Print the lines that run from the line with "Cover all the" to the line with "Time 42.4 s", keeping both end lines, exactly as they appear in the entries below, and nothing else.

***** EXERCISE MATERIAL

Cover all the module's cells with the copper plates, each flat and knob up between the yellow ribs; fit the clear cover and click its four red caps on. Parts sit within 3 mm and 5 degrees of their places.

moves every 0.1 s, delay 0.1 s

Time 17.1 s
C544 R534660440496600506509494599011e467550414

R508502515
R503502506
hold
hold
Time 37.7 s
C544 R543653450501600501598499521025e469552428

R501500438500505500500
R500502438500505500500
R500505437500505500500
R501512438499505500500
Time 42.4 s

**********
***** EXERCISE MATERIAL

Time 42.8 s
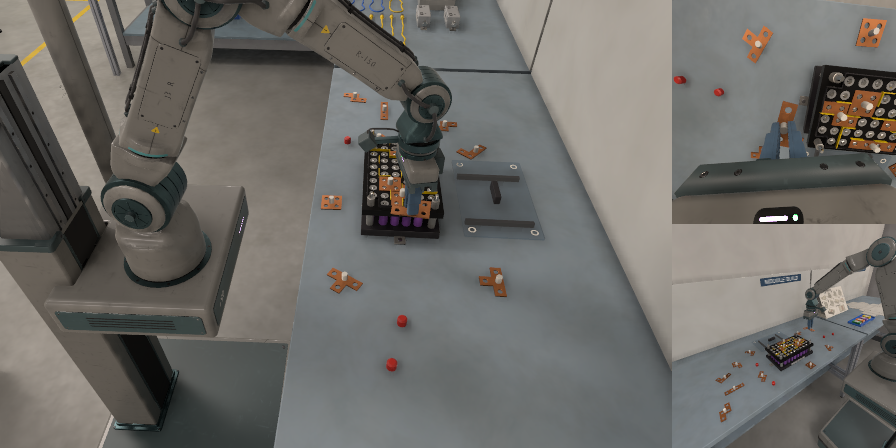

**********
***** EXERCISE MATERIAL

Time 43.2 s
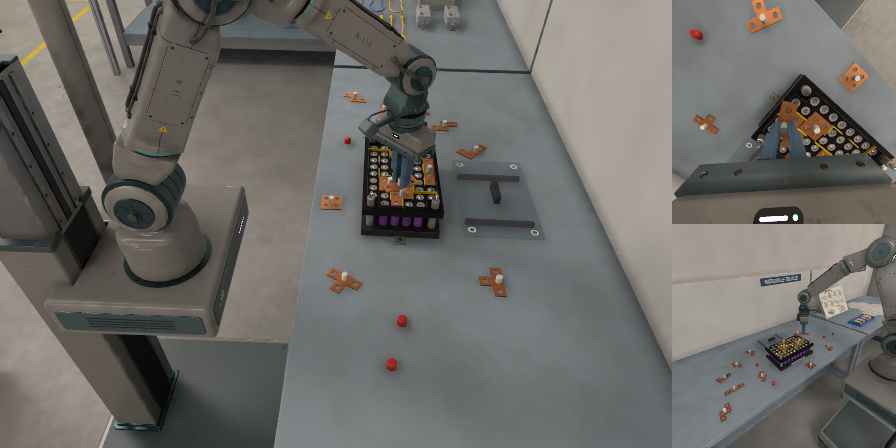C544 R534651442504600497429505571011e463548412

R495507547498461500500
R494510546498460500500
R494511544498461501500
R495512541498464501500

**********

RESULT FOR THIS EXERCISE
Cover all the module's cells with the copper plates, each flat and knob up between the yellow ribs; fit the clear cover and click its four red caps on. Parts sit within 3 mm and 5 degrees of their places.

moves every 0.1 s, delay 0.1 s

Time 17.1 s
C544 R534660440496600506509494599011e467550414

R508502515
R503502506
hold
hold
Time 37.7 s
C544 R543653450501600501598499521025e469552428

R501500438500505500500
R500502438500505500500
R500505437500505500500
R501512438499505500500
Time 42.4 s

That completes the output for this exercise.